Tanner sees it too and busts up laughing.

Awkward!

He takes a sip of water and draws another question from the envelope. “Oh boy,” he says very slowly after reading it. “You’re not going to like this.”

“You can’t be serious. How come I keep getting the bad ones?”

“Just dumb luck, I guess.” There is a twinkle in his eye that I can’t quite read.

“Here goes. ‘What was the name of your last boyfriend, and what did you like most and least about him?’” The twinkle in his eye grows.

“Wait a minute!” I snatch the paper from his hand and read it out loud. “‘Sunrise or sunset, and why?’” He’s been making up his own questions the whole time! “Oh, you’re a trickster, Tanner Rich.”

“And you’re awesome, Ann Bennett.”

My heart does a backflip, and it doesn’t even hurt! I LOVE hearing him say that. Just like I love the sound of his laughter. I even love the fact that he is interested enough in me to make up personal questions. “So this means I win, right? Cheaters always lose.”

“That’s fair. But you’re still welcome to answer the questions. If you want.”

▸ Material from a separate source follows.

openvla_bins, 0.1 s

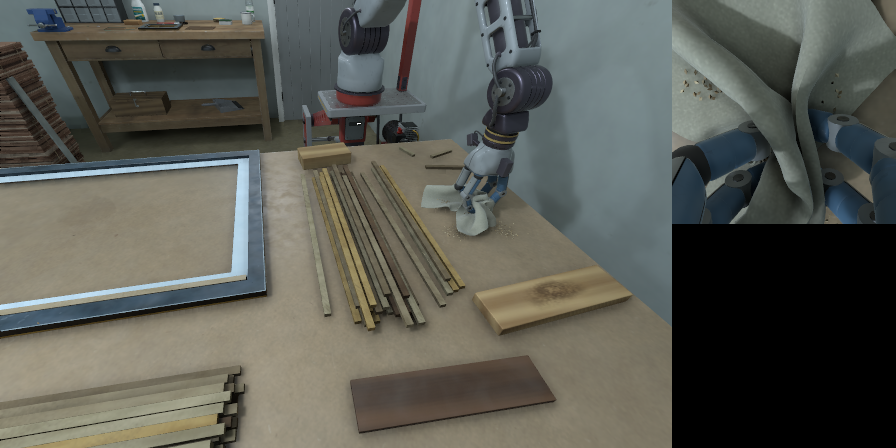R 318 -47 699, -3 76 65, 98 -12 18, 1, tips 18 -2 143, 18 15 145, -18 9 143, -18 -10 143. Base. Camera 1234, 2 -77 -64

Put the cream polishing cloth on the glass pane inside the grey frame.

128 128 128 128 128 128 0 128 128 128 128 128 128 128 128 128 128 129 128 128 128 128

“Actually, those are both easy questions. I’ve never had a boyfriend, and I definitely choose sunrises over sunsets.”

“Why sunrises?”

I suddenly wish I hadn’t volunteered to answer the question. Not that it’s any big secret, only that I don’t want to be all gloom-and-doom when we’re having such a good time. “Just…because. Sunsets are an end, you know…and I’m more in favor of new beginnings. Every day I wake up and there’s a new day ahead of me…it’s a good day.”